После ужина всех нас клонит ко сну, ибо за день мы утомлены маршем, гимнастикой, морозным возду­хом; мы крепко спим на своих койках, чтобы на рас­свете медная труба того же, смешно вздувшего щеки, горниста подняла нас на те же занятия.

В отпуск по Москве, где еще так недавно я передвигался в бесконечности кантовских пространства и времени, я теперь иду, взволнованно ища генерала. Ка­кого угодно, пусть даже отставного, я его озабоченно выискиваю. И вот, наконец, золотом и кровью блеснул артиллерийский генерал. Он делает вид, что не замечает моего бьющегося сердца, но кого-то оттолкнув, я уже становлюсь на снегу Арбата во фронт именно так, как меня учили.

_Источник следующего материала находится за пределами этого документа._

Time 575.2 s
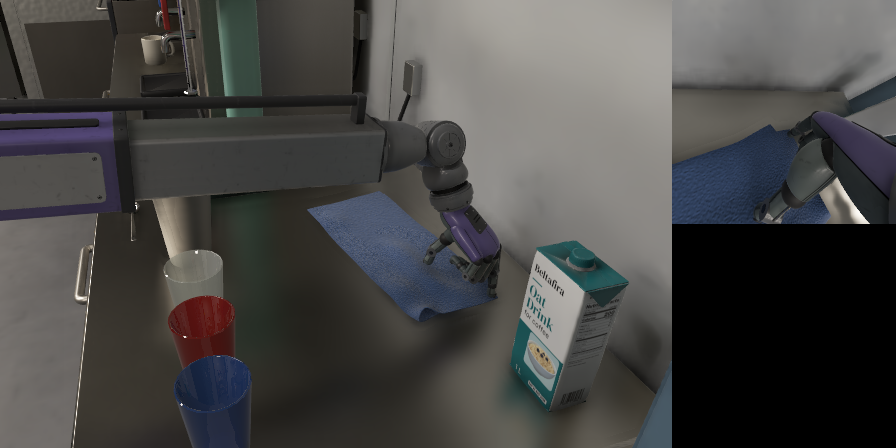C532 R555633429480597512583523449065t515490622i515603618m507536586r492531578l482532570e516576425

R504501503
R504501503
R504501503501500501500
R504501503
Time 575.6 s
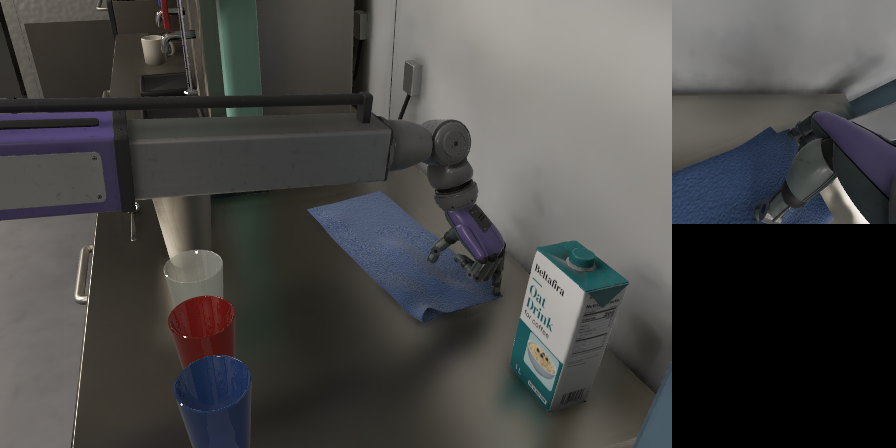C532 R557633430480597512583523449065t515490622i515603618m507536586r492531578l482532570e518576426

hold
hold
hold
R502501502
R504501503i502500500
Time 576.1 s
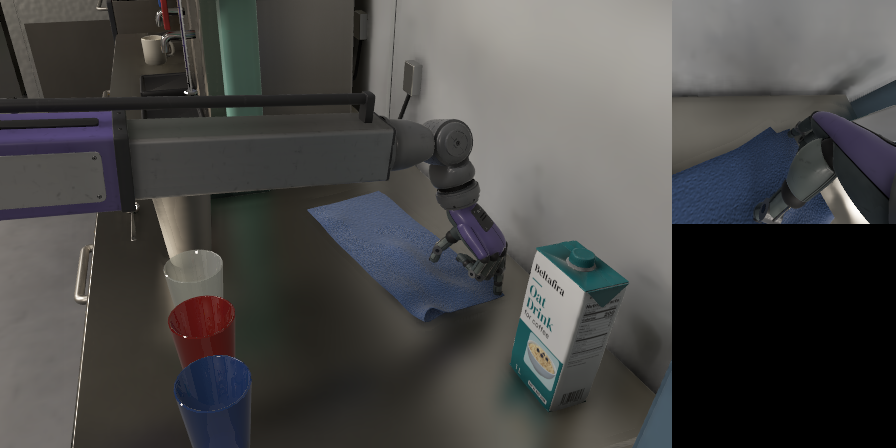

Генерал подтверждающе чуть приподнял белую пер­чатку и проходит под моим вертящимся взглядом. Но на извозчике приближается второй, бородатый, с девочкой в голубом капоре, и я тороплюсь свернуть в Старо-Ко­нюшенный, скрыться от красных подкладок, золотых и серебряных зигзагов генеральских погон.

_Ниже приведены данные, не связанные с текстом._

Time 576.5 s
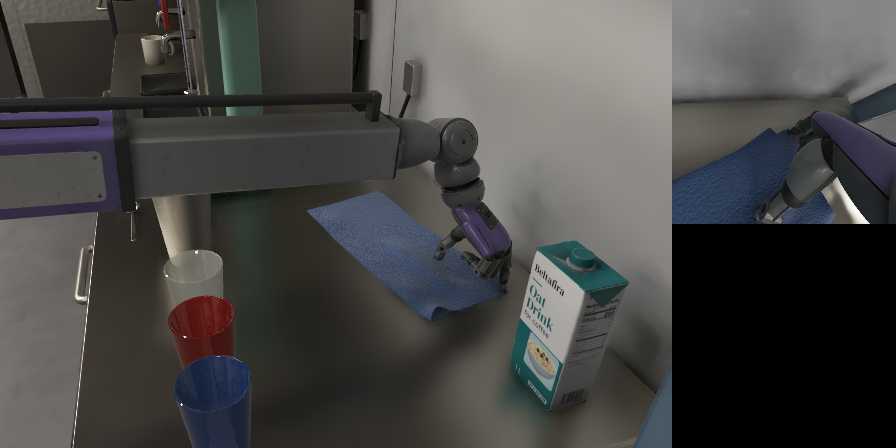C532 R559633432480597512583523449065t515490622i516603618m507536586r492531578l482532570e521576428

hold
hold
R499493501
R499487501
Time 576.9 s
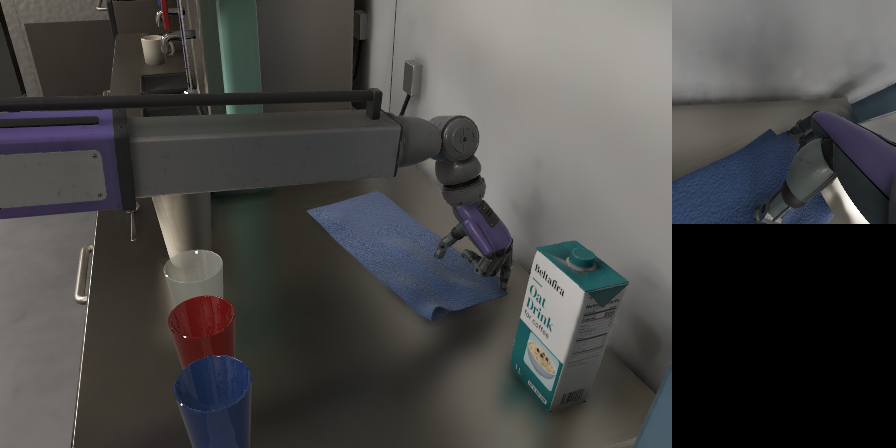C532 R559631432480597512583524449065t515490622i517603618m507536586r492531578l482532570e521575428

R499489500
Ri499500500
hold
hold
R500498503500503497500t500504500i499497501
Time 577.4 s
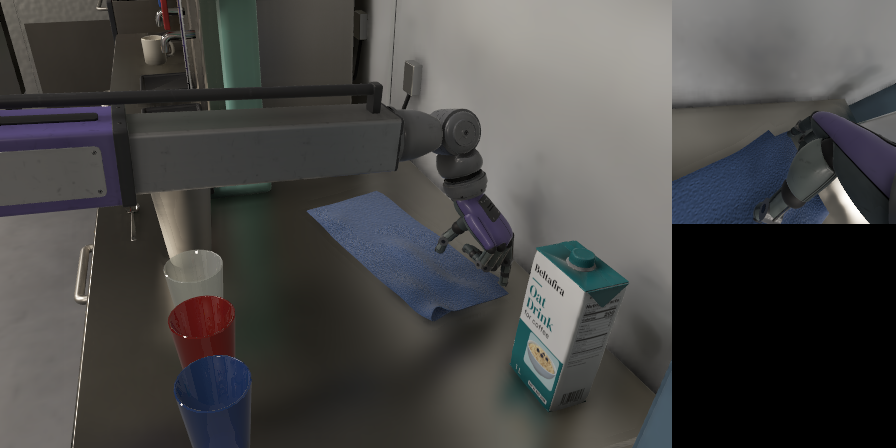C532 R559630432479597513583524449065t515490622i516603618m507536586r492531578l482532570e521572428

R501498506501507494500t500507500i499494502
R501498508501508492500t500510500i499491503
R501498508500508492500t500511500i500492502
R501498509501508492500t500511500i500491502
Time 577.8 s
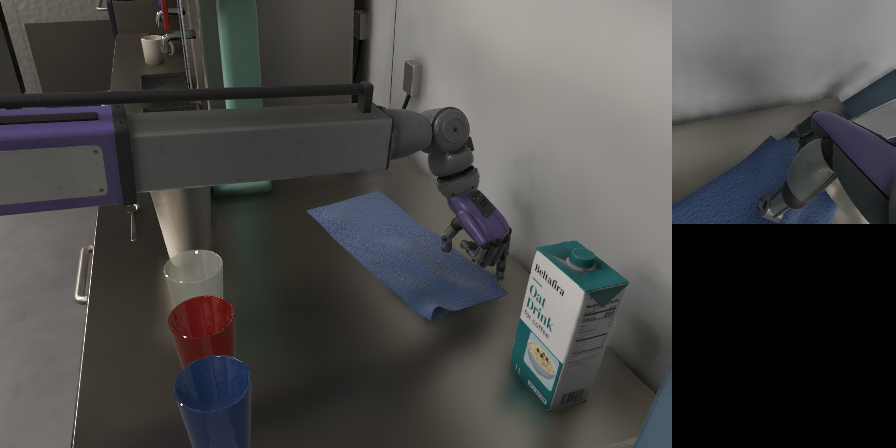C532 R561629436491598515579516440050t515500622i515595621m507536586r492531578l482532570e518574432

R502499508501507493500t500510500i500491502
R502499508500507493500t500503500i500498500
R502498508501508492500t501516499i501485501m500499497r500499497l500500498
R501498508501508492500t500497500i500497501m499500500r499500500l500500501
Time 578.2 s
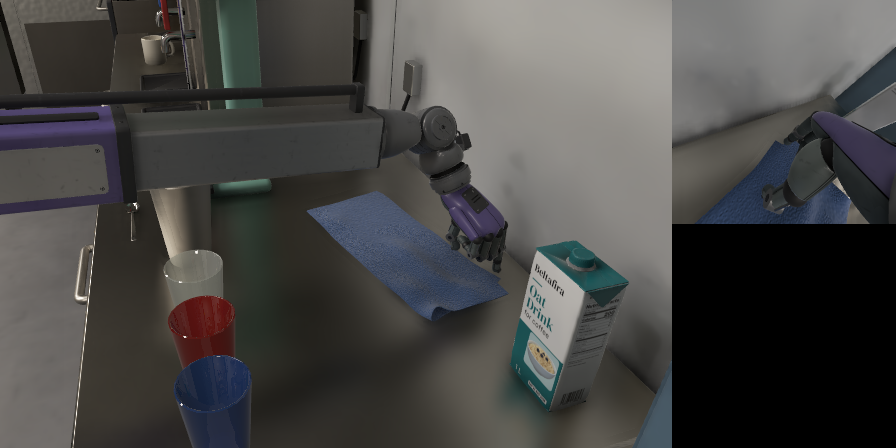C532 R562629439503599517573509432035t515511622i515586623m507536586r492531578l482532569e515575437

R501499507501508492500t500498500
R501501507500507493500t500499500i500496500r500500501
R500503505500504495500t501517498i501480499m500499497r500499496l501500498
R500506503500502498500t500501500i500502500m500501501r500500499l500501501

В богатом истово-московском доме в Старо-Коню­шенном те же знаменитые адвокаты, умные политики в очках с бородами, известные инженеры, певцы, музы­канты, актеры с именами. Гостиная полна говором, ост­ротами, смехом. Студентом я засиживался тут до рас­света, а теперь в десять вечера юнкерское тело уже не в силах преодолеть сонности; и несмотря на веселье и музыку оно засыпает в желтом шелковом кресле. Я с трудом слышу спор знаменитого адвоката с социали­стом-инженером о проливах. Невпопад улыбаюсь актеру, острящему о футуристах. От сонности я вижу всё словно в уродливо искажающем зеркале, во мне даже вырастает неясное раздражение против седой гривы адвоката, безмускульных рук известного скрипача, брызжущих брильянтами розовых ушей актрисы и всей этой желтой гостиной стиля директории. Даже романс, вырывающийся звоном из темноты широко разъятого рта певицы, кажется бессмыслицей и дребеденью. Среди шелковой и, в сущности, уродливой мебели, с неесте­ственными улыбками и движениями, певица поет о том, что мы пойдем в лес, нарвем цветов и будем счастливы, как дети. На рябящем рисунке желтоватого ковра я гляжу на свои солдатские сапоги, силюсь не зевнуть и, под раздавшиеся после романса аплодисменты, на цы­почках выхожу в дальний кабинет, где мне постелена кровать.

Наслаждаясь, я сбрасываю «лакеем» сапоги, про­тяжно зевая, с приятной ломотой в спине медленно ски­дываю одежду, ложусь на холодноватые простыни и накидываю теплое одеяло. Сразу же я впадаю в темно влекущее бессознанье, но всё-таки еще разбираю, что в гостиной придушенно тенор поет о том, что он раство­рил окно, потому что ему стало душно невмочь и он поэтому упал на колени; но тенор умирает. Я сплю и в сотый раз мне снится тот же юнкерский сон, как наш курсовой офицер поздравляет меня с производством, а мы все двадцатилетние новенькие прапорщики, в золо­тых погонах, в зеленых бекешах, затянутых новыми ремнями, с новенькими наганами и шашками, толпимся на какой-то бесконечной, снежной равнине и, обнима­ясь, прощаемся друг с другом и все куда-то расходимся по снегу с подмерзшей проламывающейся коркой.